- Prabhachiwadi Location in Maharashtra, India Prabhachiwadi Prabhachiwadi (India)
- Coordinates: 18°31′14″N 73°51′24″E﻿ / ﻿18.5204303°N 73.8567437°E
- Country: India
- State: Maharashtra
- District: Pune
- Tehsil: Mawal

Government
- • Type: Panchayati Raj
- • Body: Gram panchayat

Area
- • Total: 141.05 ha (348.54 acres)

Population (2011)
- • Total: 447
- • Density: 320/km^{2} (820/sq mi)
- Sex ratio 238 / 209 ♂/♀

Languages
- • Official: Marathi
- • Other spoken: Hindi
- Time zone: UTC+5:30 (IST)
- Pin code: 410406
- Telephone code: 02114
- ISO 3166 code: IN-MH
- Vehicle registration: MH-14
- Website: pune.nic.in

= Prabhachiwadi =

Village in Maharashtra

Prabhachiwadi is a village in India, situated in the Mawal taluka of Pune district in the state of Maharashtra. It encompasses an area of 141.05 ha.

==Administration==
The village is administrated by a sarpanch, an elected representative who leads a gram panchayat. At the time of the 2011 Census of India, the gram panchayat governed five villages and was based at Mahagaon.

== Demography ==
According to the 2011 census, the population was 447, split between 238 males and 209 females.

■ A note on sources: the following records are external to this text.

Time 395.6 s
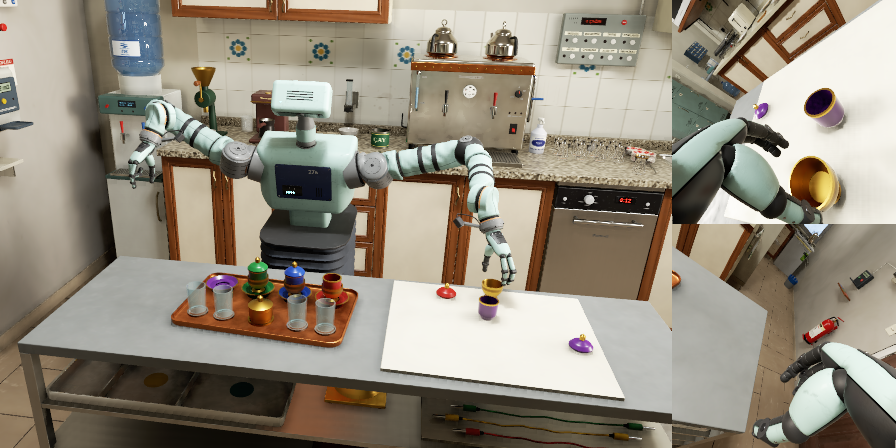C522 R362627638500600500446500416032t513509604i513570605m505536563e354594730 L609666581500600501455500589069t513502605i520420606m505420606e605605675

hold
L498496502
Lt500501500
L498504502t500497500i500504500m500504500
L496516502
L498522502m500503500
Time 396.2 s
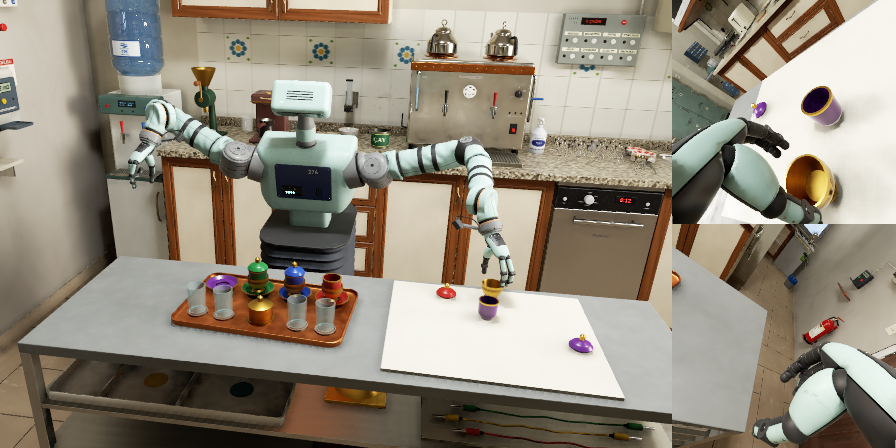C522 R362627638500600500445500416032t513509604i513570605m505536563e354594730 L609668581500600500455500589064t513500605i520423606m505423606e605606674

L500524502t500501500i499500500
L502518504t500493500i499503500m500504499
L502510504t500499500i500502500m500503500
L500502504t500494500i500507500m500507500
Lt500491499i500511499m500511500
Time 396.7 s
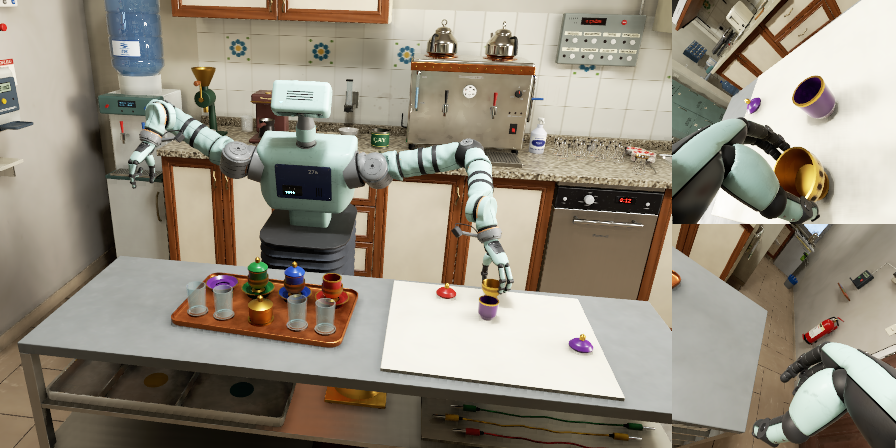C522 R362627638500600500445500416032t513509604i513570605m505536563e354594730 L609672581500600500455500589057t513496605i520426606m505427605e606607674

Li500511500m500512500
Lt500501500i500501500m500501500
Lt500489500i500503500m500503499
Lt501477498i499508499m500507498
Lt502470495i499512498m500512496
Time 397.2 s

There were 59 children with an age group from 0-6, which made up 13.20% of the total population. The Average Sex Ratio was 878 per 1000 males and the Child Sex Ratio was 735. The literacy rate was 70.10%, with the male rate being 81.37% and the female standing at 57.61%. This village had 79 households.